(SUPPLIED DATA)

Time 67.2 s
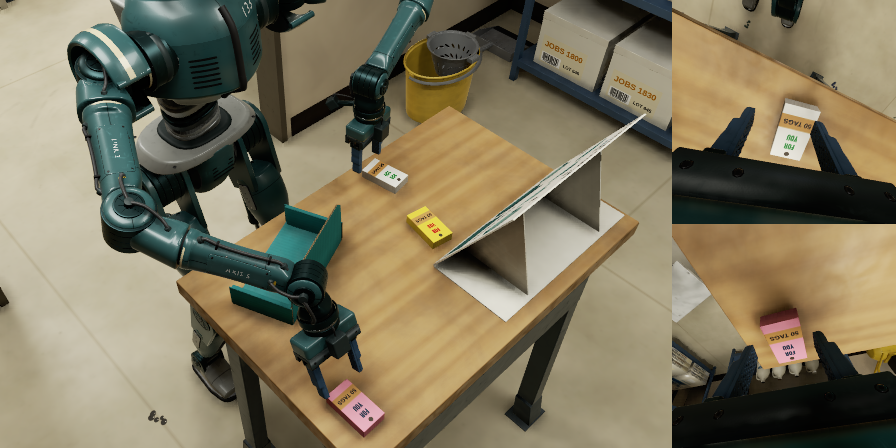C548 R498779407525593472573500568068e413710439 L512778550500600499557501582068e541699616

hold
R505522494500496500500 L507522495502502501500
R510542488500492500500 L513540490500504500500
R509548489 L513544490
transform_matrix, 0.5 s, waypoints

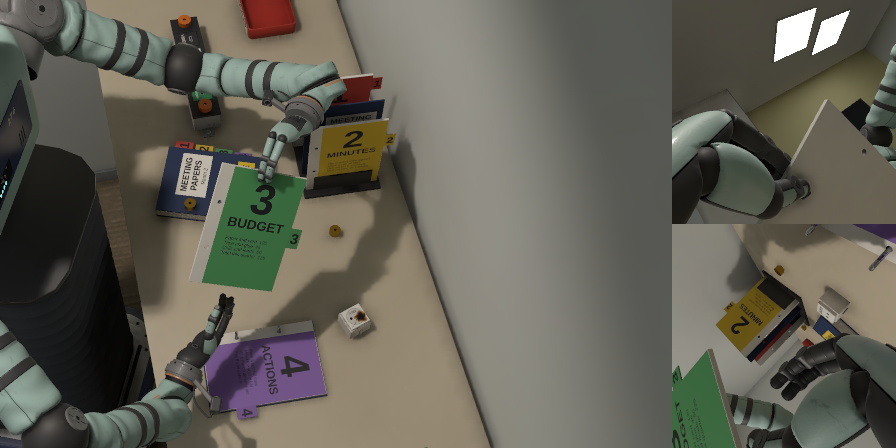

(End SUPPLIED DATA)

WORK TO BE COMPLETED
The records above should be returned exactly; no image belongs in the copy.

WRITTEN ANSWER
Time 67.2 s
C548 R498779407525593472573500568068e413710439 L512778550500600499557501582068e541699616

hold
R505522494500496500500 L507522495502502501500
R510542488500492500500 L513540490500504500500
R509548489 L513544490
transform_matrix, 0.5 s, waypoints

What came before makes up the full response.